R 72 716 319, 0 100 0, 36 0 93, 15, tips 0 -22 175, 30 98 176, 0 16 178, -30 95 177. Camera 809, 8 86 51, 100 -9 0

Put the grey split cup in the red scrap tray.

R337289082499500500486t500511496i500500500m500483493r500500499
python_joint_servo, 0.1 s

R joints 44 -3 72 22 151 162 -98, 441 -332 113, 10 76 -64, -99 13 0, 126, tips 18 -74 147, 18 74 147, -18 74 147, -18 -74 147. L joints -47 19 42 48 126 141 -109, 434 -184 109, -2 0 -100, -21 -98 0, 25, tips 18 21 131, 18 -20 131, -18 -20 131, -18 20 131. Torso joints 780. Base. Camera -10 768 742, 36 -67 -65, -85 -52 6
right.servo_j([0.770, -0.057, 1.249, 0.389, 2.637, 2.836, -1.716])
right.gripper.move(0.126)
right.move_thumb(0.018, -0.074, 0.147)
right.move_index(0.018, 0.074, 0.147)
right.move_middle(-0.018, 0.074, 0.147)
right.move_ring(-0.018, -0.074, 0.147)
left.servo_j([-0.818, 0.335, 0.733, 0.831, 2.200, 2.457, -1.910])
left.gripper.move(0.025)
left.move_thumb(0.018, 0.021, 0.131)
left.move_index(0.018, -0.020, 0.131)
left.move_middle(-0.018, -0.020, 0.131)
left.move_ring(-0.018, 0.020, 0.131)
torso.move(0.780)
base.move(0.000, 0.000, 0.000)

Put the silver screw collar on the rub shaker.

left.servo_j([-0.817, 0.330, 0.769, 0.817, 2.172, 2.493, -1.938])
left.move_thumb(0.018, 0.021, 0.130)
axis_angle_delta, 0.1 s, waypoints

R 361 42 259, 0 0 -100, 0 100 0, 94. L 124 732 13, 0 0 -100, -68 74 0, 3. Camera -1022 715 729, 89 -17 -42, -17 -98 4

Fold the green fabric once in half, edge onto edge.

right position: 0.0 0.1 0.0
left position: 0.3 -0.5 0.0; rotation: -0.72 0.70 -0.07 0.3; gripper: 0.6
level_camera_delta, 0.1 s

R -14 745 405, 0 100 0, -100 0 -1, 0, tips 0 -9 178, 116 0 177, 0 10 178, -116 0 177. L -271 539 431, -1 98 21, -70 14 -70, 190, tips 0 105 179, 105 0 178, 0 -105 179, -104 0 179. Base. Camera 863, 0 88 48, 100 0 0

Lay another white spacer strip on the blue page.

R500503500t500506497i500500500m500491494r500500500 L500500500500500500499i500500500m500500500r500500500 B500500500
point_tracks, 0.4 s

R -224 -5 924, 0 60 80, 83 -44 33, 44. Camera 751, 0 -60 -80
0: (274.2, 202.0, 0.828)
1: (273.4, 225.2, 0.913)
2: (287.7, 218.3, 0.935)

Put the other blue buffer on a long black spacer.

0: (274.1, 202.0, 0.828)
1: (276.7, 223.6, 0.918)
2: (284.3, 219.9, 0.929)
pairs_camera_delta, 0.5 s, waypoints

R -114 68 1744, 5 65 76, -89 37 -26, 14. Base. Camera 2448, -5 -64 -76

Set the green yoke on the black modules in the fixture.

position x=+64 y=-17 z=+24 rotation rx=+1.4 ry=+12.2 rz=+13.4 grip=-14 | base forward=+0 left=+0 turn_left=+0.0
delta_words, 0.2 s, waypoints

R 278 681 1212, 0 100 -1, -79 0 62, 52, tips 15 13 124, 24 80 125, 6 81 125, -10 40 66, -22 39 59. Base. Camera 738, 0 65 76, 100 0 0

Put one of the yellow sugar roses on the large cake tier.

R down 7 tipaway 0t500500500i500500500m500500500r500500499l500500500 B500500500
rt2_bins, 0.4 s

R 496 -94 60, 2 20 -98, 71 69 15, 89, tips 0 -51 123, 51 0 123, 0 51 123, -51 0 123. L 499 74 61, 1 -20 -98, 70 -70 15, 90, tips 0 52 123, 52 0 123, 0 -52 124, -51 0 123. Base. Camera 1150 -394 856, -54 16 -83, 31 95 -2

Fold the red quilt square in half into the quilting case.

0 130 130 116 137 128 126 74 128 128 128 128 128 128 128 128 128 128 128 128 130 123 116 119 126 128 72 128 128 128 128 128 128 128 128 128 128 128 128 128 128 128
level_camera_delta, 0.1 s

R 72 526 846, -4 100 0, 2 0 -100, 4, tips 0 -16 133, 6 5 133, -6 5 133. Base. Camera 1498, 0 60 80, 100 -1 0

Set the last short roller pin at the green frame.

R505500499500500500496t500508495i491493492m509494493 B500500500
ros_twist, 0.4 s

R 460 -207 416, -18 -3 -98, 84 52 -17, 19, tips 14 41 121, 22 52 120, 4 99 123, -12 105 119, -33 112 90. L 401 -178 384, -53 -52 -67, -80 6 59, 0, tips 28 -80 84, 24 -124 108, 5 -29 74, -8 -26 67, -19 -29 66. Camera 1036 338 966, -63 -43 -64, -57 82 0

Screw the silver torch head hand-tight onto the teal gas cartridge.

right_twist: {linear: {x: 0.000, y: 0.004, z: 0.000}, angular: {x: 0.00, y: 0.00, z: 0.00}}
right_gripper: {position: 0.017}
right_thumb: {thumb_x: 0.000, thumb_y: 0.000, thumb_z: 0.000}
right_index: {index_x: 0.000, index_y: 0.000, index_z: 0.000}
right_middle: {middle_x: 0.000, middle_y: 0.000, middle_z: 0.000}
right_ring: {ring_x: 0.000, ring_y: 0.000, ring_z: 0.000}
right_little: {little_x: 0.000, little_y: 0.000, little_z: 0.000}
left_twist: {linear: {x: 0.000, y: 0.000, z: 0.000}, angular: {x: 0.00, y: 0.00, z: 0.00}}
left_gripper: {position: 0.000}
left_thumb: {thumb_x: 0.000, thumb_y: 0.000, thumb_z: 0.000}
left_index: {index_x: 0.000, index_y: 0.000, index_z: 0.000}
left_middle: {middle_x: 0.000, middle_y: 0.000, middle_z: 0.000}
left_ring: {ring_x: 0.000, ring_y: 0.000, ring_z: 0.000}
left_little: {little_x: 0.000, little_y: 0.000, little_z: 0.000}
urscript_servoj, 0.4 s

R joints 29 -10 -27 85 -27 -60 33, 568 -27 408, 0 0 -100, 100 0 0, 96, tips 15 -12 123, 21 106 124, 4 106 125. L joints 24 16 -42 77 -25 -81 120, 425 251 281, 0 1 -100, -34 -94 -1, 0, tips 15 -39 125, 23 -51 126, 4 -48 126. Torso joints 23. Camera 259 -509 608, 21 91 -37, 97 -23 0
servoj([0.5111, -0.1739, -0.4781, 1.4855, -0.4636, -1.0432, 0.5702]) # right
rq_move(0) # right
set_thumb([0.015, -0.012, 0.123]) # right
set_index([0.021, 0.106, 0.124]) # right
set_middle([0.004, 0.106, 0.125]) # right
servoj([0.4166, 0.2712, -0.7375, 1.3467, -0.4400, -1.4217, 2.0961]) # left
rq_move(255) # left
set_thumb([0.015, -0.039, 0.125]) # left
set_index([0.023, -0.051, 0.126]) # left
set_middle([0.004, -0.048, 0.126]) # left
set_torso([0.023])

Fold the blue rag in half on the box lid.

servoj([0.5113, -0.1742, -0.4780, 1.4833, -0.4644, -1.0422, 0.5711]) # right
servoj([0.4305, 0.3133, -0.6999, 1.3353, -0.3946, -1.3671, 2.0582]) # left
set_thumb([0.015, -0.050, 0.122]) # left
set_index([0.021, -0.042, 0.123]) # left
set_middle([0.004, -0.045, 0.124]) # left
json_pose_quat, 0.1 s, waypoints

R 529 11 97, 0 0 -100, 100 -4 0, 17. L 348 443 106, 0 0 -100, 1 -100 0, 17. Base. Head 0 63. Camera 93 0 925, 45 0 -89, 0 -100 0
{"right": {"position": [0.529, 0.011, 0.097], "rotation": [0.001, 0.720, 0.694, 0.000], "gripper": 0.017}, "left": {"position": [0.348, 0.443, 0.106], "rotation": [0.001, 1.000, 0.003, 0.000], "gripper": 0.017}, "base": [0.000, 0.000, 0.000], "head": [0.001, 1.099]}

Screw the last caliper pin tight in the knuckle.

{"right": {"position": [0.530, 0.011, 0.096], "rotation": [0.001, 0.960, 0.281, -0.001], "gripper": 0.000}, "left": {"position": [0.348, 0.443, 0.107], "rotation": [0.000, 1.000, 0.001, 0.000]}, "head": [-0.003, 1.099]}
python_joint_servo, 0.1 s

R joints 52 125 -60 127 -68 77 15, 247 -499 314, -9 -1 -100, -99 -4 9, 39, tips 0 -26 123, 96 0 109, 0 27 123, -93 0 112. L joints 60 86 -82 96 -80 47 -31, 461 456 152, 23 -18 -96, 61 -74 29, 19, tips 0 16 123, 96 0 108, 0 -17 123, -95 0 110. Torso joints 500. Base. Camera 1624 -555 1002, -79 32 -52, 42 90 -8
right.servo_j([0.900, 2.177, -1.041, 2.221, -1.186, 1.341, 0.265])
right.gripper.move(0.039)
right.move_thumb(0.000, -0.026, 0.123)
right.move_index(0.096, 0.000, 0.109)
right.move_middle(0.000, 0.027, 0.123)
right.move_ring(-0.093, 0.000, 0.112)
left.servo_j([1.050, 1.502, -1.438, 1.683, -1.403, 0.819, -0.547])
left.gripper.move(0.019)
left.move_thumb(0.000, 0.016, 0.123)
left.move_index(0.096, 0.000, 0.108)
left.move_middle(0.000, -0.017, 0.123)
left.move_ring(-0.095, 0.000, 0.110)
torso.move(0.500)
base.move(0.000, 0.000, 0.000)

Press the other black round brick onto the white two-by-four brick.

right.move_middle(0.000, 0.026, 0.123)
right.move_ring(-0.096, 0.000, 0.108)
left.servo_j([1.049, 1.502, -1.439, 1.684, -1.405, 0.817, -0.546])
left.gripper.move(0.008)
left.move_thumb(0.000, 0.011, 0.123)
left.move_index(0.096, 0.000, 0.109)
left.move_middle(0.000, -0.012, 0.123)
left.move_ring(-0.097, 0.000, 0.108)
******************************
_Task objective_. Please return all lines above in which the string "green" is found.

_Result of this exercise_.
Fold the green fabric once in half, edge onto edge.
Set the green yoke on the black modules in the fixture.
Set the last short roller pin at the green frame.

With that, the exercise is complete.